Digunakan detektor UV-Vis, detektor ini mampu memberikan
kumpulan kromatogram secara simultan pada panjang gelombang yang
berbeda dalam sekali proses (single run). Selama proses berjalan, suatu
kromatogram pada panjang gelombang yang diinginkan dapat
ditampilkan. Waktu yang kita guneakan untuk HPLC yaitu 30 menit.
Panjang gelombang yang kami gunakan yaitu dicari berdasarkan
literature yaitu 254 nm dan 280 nm. Ketika menggunakan panjang
gelombang 254 hasil kromatogram yang didapatkan jelek yaitu ada peak
yang menurun. Ketika digunakan panjang gelombang 280 didapatkan
satu senyawa namun waktu retensinya tidak terdeteksi karena
kemungkinan kadar senyawa tersebut sangat kecil. Karena banyak
kemungkinan-kemungkinan kesalahan yang terjadi. Diantaranya :
Pada saat mengencerkan larutan baku tidak sesuai dengan
seharusnya yaitu 100 ppm. Sehingga detektor tidak dapat membaca
atau mengetahui kandungan apa saja yang ada di dalam ekstrak sereh
tersebut (human error).
Setelah dilakukan pengenceran seharusnya disaring terlebih dahulu
sebelum memasukkannya kedalam vial.
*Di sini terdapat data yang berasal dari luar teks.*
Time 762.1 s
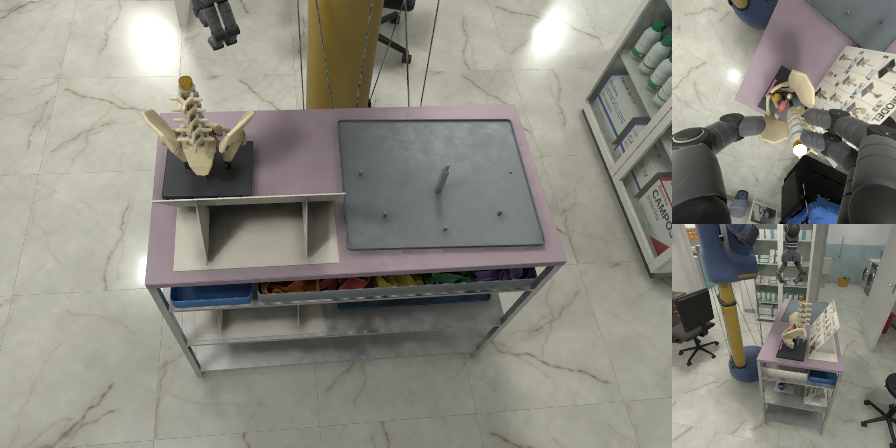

Tetapi kami tidak melakukan
penyaringan dan langsung dimasukkan kedalam vial. Sehingga banyak
pengotor yang masih tersisa didalam vial tersebut dan banyaknya
pengotor yang terdeteksi didalamnya.
Kurangnya pengetahuan tentang panjang gelombang yang seharusnya
digunakan untuk mendeteksi kandungan sereh sehingga banyak
senyawa-senyawa yang tidak terdeteksi.
BAB V
PENUTUP
5.1. Kesimpulan
5.1. Saran
DAFTAR PUSTAKA
Gandjar, Ibnu Gholib.2007. Kimia Farmasi Analisa. Yogyakarta: Pustaka Pelajar.
Kupiec, Tom. 2004. Quality-Control Analytical Method : High Performance Liquid
Chromatography. International Journal of Pharmaceytical Compounding Vol. 8.
Oklahoma City
Sastrohamidjojo, Harjono. 2005. Kromatografi.Yogyakarta: Universitas Gadjah Mada.